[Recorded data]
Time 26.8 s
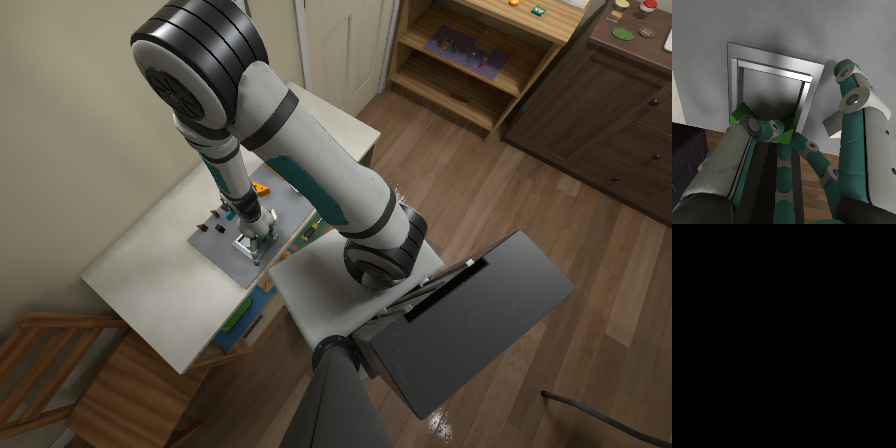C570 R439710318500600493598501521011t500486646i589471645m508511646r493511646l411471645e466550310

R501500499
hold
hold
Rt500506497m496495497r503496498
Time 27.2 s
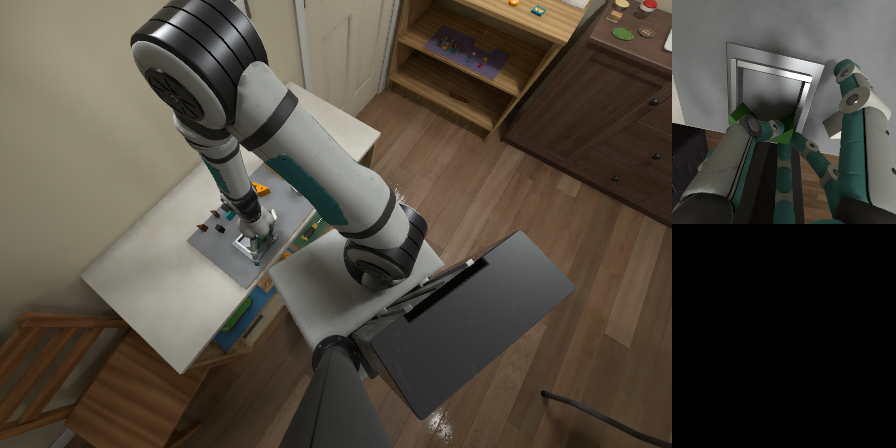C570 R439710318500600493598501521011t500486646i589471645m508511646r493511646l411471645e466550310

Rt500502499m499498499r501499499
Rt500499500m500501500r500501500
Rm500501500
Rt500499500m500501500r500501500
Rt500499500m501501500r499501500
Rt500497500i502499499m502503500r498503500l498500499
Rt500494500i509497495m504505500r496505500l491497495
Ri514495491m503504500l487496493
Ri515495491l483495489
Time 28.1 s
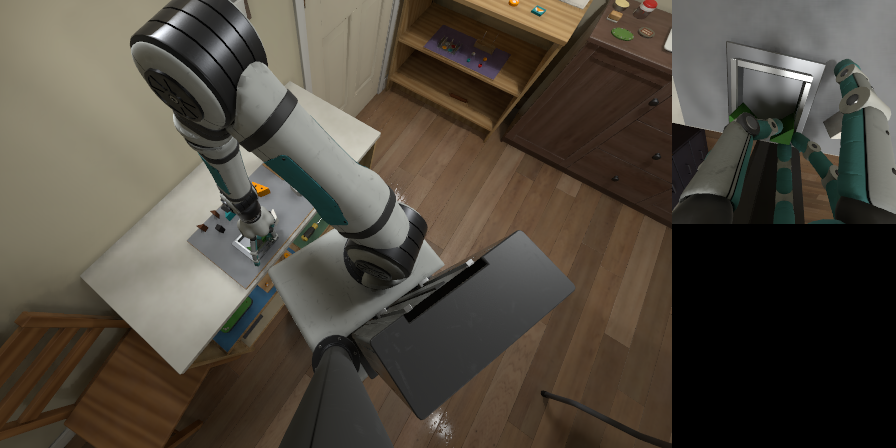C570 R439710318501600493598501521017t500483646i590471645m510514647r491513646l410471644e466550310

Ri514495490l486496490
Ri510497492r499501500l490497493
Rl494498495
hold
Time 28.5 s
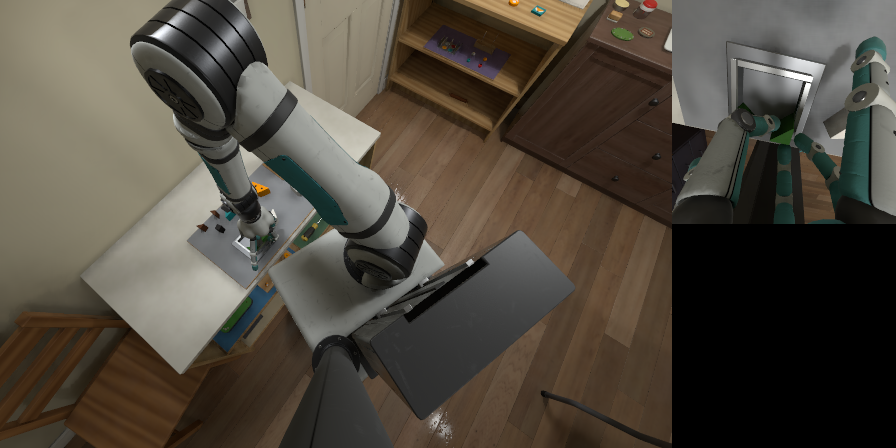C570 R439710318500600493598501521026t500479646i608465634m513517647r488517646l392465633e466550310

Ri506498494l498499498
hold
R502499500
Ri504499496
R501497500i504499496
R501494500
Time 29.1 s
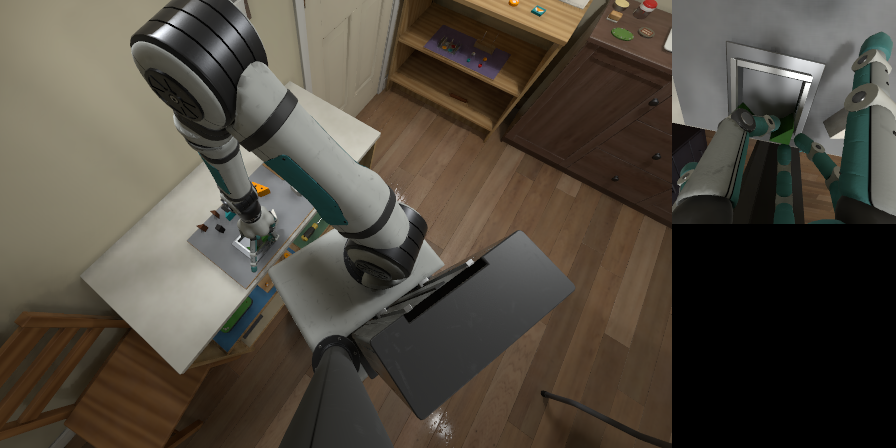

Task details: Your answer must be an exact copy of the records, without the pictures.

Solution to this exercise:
Time 26.8 s
C570 R439710318500600493598501521011t500486646i589471645m508511646r493511646l411471645e466550310

R501500499
hold
hold
Rt500506497m496495497r503496498
Time 27.2 s
C570 R439710318500600493598501521011t500486646i589471645m508511646r493511646l411471645e466550310

Rt500502499m499498499r501499499
Rt500499500m500501500r500501500
Rm500501500
Rt500499500m500501500r500501500
Rt500499500m501501500r499501500
Rt500497500i502499499m502503500r498503500l498500499
Rt500494500i509497495m504505500r496505500l491497495
Ri514495491m503504500l487496493
Ri515495491l483495489
Time 28.1 s
C570 R439710318501600493598501521017t500483646i590471645m510514647r491513646l410471644e466550310

Ri514495490l486496490
Ri510497492r499501500l490497493
Rl494498495
hold
Time 28.5 s
C570 R439710318500600493598501521026t500479646i608465634m513517647r488517646l392465633e466550310

Ri506498494l498499498
hold
R502499500
Ri504499496
R501497500i504499496
R501494500
Time 29.1 s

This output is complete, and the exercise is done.